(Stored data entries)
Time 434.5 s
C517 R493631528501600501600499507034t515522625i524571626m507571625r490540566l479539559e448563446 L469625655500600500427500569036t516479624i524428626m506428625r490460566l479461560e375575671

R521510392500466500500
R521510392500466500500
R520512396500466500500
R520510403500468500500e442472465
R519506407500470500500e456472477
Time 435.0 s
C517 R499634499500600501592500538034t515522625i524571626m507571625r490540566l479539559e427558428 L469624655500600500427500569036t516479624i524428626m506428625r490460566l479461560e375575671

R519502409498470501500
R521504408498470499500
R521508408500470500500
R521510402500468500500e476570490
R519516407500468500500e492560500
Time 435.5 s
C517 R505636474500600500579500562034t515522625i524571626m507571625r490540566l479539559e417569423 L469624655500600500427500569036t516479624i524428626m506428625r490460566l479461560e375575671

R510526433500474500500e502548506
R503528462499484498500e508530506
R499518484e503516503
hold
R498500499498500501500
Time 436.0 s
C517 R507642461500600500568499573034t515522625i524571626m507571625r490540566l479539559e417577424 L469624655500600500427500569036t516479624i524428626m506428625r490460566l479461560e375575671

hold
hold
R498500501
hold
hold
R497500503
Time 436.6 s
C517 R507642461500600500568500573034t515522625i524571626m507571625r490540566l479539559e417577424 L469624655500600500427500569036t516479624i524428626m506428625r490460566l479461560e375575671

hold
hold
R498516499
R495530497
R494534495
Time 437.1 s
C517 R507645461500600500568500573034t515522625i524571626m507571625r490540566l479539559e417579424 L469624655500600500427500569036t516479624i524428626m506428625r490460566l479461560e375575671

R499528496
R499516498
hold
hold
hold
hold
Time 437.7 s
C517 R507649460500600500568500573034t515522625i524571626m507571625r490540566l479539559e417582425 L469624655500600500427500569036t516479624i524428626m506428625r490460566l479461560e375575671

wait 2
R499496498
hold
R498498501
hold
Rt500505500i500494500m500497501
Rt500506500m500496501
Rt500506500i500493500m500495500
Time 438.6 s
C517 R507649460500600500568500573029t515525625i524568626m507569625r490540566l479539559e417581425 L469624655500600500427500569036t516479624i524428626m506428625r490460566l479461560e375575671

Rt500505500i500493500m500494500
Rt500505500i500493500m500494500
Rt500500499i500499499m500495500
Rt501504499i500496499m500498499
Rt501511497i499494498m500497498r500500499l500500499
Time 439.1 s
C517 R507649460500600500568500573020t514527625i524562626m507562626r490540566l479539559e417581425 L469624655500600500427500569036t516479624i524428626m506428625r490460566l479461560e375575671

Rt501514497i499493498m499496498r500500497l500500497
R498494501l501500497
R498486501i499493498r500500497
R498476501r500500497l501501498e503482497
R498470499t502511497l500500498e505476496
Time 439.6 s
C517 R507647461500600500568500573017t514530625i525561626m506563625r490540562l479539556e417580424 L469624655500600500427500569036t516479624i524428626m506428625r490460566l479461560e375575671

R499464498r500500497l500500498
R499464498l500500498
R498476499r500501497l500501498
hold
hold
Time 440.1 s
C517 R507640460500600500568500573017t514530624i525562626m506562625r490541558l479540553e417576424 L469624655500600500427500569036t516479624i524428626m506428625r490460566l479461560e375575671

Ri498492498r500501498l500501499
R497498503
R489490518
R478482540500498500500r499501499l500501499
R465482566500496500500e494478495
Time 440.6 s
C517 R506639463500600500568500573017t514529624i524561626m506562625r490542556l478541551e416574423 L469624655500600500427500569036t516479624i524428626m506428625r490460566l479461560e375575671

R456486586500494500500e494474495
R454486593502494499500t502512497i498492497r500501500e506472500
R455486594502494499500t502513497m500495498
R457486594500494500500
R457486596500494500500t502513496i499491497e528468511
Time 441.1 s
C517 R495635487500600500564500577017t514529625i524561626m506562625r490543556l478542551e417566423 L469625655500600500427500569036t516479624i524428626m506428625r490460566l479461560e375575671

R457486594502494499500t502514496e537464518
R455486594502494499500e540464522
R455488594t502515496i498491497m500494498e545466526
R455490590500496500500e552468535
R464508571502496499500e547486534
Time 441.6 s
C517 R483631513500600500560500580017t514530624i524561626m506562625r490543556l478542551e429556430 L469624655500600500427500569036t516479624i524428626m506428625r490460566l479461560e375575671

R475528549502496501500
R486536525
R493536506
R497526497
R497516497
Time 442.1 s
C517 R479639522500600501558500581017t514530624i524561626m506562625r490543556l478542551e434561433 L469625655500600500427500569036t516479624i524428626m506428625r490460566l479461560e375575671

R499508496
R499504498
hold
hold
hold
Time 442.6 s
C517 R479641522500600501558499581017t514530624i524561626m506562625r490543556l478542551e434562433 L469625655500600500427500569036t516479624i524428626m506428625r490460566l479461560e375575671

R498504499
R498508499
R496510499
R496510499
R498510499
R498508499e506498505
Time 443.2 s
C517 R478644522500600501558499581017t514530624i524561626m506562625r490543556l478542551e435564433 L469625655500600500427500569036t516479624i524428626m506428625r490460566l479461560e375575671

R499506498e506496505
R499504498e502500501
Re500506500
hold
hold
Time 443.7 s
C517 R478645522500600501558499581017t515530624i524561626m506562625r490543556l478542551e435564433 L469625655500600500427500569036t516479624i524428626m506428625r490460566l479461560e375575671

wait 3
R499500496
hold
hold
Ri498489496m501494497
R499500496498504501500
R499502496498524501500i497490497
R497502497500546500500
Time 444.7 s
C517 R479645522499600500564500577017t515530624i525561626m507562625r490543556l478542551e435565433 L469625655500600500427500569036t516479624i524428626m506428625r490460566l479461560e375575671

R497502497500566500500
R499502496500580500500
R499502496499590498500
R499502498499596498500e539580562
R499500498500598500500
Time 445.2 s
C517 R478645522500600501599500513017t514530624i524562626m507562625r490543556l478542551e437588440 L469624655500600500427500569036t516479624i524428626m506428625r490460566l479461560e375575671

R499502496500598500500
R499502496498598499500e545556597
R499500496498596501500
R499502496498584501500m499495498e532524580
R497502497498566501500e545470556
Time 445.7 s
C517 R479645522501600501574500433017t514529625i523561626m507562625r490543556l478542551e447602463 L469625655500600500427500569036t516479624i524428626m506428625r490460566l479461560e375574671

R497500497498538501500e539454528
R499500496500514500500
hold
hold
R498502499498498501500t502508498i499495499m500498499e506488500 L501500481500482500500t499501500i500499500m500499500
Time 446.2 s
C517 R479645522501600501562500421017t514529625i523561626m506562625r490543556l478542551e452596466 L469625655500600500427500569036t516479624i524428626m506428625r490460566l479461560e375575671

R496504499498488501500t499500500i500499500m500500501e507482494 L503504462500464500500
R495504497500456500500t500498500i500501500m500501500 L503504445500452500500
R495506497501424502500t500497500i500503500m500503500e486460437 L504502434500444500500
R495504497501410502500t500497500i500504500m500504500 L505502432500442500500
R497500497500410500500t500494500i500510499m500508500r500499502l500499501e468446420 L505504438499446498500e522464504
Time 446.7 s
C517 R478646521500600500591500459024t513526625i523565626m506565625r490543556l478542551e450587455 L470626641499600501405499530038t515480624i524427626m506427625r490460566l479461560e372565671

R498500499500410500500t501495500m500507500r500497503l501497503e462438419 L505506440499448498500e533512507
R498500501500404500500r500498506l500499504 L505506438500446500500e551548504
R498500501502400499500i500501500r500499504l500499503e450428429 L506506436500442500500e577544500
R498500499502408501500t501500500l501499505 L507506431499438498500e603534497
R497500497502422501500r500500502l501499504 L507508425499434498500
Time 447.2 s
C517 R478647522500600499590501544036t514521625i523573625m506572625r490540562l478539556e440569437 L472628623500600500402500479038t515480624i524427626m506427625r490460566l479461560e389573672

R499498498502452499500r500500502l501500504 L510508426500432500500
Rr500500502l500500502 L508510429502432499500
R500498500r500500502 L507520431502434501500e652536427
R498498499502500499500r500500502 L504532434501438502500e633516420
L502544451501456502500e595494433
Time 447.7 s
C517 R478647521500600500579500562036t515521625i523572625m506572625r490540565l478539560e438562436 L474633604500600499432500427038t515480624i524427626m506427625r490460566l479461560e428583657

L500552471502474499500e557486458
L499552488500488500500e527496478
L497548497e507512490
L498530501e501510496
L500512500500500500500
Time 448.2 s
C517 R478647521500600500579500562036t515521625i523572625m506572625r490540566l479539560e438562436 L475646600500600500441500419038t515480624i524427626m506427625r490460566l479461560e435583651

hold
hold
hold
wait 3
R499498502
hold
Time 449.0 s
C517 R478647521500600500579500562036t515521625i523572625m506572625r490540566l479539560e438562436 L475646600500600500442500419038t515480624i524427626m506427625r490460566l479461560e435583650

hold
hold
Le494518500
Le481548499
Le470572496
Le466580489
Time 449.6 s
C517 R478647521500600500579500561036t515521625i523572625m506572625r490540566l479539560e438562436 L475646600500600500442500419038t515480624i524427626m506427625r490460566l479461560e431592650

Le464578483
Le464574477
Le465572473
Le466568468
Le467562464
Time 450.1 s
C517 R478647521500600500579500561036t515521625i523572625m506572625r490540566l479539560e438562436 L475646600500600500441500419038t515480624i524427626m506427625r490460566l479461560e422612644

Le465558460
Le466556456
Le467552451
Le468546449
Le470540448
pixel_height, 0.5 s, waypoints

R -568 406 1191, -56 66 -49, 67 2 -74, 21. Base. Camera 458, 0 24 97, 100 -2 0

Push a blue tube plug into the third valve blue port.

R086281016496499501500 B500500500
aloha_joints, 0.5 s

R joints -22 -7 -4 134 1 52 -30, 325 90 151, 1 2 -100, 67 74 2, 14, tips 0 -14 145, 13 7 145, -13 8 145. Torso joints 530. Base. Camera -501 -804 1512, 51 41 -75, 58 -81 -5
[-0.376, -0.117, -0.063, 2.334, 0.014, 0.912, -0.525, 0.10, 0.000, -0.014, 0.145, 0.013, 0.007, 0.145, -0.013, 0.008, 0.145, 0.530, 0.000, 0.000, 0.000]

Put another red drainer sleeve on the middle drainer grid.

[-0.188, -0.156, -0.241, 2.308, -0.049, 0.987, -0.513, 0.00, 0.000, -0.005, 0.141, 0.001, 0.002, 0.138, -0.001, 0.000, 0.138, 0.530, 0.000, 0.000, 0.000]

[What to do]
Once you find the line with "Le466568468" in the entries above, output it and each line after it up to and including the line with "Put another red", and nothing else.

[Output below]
Le466568468
Le467562464
Time 450.1 s
C517 R478647521500600500579500561036t515521625i523572625m506572625r490540566l479539560e438562436 L475646600500600500441500419038t515480624i524427626m506427625r490460566l479461560e422612644

Le465558460
Le466556456
Le467552451
Le468546449
Le470540448
pixel_height, 0.5 s, waypoints

R -568 406 1191, -56 66 -49, 67 2 -74, 21. Base. Camera 458, 0 24 97, 100 -2 0

Push a blue tube plug into the third valve blue port.

R086281016496499501500 B500500500
aloha_joints, 0.5 s

R joints -22 -7 -4 134 1 52 -30, 325 90 151, 1 2 -100, 67 74 2, 14, tips 0 -14 145, 13 7 145, -13 8 145. Torso joints 530. Base. Camera -501 -804 1512, 51 41 -75, 58 -81 -5
[-0.376, -0.117, -0.063, 2.334, 0.014, 0.912, -0.525, 0.10, 0.000, -0.014, 0.145, 0.013, 0.007, 0.145, -0.013, 0.008, 0.145, 0.530, 0.000, 0.000, 0.000]

Put another red drainer sleeve on the middle drainer grid.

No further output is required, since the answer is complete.